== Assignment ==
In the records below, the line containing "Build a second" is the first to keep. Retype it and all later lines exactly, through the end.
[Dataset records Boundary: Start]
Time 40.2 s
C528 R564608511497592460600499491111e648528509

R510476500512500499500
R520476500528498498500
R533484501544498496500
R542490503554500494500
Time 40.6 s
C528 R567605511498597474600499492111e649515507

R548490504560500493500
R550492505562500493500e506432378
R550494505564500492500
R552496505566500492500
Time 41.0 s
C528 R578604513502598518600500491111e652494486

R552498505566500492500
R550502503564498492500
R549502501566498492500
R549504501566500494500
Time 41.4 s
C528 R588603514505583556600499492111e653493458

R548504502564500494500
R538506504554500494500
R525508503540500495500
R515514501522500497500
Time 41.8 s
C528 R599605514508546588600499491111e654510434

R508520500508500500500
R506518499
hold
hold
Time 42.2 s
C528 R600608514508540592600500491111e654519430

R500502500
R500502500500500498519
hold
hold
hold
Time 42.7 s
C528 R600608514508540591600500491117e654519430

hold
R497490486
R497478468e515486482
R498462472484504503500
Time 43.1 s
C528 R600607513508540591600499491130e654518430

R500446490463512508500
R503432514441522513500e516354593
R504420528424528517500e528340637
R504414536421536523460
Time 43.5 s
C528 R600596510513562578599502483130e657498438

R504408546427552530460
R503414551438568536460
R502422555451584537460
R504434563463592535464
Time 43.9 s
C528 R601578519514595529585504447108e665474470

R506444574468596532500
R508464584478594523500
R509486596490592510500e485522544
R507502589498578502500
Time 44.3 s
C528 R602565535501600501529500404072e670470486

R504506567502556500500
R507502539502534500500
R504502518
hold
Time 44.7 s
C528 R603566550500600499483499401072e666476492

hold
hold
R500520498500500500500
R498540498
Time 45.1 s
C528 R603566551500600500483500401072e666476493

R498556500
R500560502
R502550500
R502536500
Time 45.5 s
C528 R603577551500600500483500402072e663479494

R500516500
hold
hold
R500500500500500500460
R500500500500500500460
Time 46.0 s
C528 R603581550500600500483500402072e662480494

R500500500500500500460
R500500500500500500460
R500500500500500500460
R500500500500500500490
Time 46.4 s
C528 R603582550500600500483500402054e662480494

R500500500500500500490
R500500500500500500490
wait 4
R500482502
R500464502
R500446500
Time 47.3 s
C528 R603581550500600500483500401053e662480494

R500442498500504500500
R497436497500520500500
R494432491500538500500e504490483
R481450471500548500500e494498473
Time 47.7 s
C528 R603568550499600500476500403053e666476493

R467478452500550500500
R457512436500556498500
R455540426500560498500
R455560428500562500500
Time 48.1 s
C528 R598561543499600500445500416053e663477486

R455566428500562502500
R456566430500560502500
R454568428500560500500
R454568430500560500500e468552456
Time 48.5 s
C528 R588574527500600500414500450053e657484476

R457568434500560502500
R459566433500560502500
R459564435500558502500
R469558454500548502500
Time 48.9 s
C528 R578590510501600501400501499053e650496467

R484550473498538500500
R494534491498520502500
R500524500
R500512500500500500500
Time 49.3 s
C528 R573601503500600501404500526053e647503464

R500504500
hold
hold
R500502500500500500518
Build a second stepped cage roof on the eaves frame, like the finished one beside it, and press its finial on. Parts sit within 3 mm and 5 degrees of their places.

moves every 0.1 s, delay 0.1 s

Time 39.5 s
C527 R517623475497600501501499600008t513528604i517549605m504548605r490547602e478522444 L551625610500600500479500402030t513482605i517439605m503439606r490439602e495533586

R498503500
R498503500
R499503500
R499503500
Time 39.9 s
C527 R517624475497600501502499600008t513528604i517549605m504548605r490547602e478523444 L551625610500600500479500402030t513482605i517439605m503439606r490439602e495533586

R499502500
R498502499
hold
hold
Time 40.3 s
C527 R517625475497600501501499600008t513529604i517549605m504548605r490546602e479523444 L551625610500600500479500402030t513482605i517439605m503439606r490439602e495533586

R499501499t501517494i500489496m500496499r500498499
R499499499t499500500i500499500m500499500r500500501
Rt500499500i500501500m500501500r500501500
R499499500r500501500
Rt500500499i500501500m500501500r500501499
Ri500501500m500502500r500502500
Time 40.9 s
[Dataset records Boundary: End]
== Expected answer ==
Build a second stepped cage roof on the eaves frame, like the finished one beside it, and press its finial on. Parts sit within 3 mm and 5 degrees of their places.

moves every 0.1 s, delay 0.1 s

Time 39.5 s
C527 R517623475497600501501499600008t513528604i517549605m504548605r490547602e478522444 L551625610500600500479500402030t513482605i517439605m503439606r490439602e495533586

R498503500
R498503500
R499503500
R499503500
Time 39.9 s
C527 R517624475497600501502499600008t513528604i517549605m504548605r490547602e478523444 L551625610500600500479500402030t513482605i517439605m503439606r490439602e495533586

R499502500
R498502499
hold
hold
Time 40.3 s
C527 R517625475497600501501499600008t513529604i517549605m504548605r490546602e479523444 L551625610500600500479500402030t513482605i517439605m503439606r490439602e495533586

R499501499t501517494i500489496m500496499r500498499
R499499499t499500500i500499500m500499500r500500501
Rt500499500i500501500m500501500r500501500
R499499500r500501500
Rt500500499i500501500m500501500r500501499
Ri500501500m500502500r500502500
Time 40.9 s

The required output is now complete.